Своеобразие Чацкого, кроме его симпатичной несдержанности, заключается и в том, что ум у него «с сердцем не в ладу». Это сердце у него – ласковое, нежное, горячее, и «каждое биение» в нем «любовью ускоряется». Когда он просит у Софьи ответной любви и хочет разлучить ее с Молчалиным, он ссылается не на преимущества своего ума – он говорит о своей страсти, о чувстве, о пылкости; любовь и вправду делает его сумасшедшим. Его достоинство – в том, что он способен с ума сойти. Он не враг людей: он «весел и чувствителен», вовсе не мизантроп, и в этом отношении не похож на своего близкого родственника, мольеровского Альцеста. Он даже не замечает своей язвительности и с недоумением спрашивает у Софьи:
Послушайте, ужель слова мои все колки И клонятся к чьему-нибудь вреду?И в смехе его больше горечи, чем злобы, и в шутках своих он менее всего походит на полковника Скалозуба (который ведь тоже шутит).
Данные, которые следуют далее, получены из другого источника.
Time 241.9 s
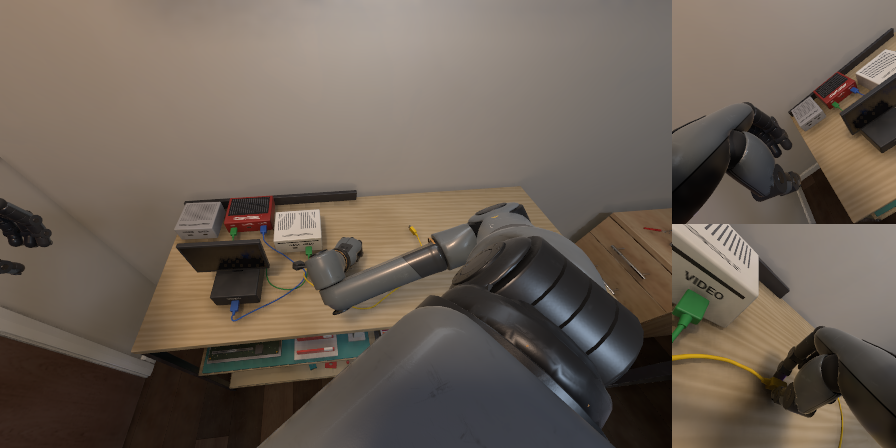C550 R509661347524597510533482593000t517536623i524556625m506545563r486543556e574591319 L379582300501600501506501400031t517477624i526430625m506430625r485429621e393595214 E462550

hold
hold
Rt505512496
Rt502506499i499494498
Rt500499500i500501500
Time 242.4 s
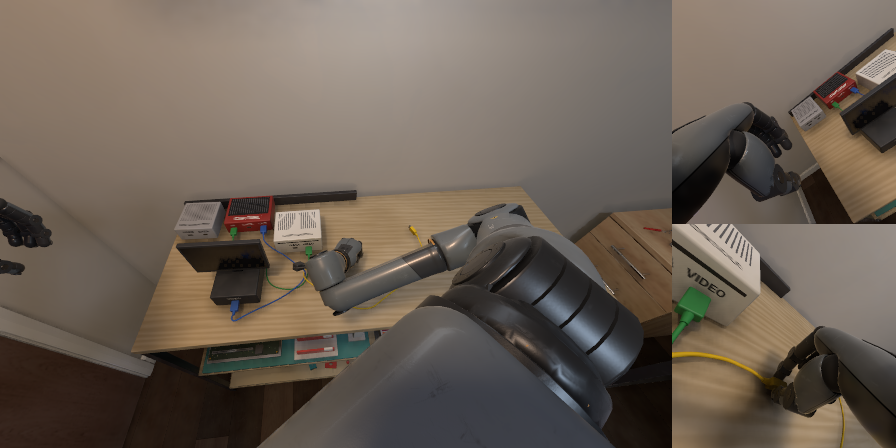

Но хотя язвительный ум Чацкого и его любящее сердце не ладили между собою, они в конце концов нашли себе печальное примирение: им встретился один и тот же соперник, их соединила общая горькая судьба и слила одна невзгода. Чацкий страдает и как гражданин, и как любовник, он оскорблен и в своих общественных идеалах, и в своем чувстве. И самая отчужденность его от Софьи служит лишь роковым проявлением его общего одиночества и сиротства в Москве, в России.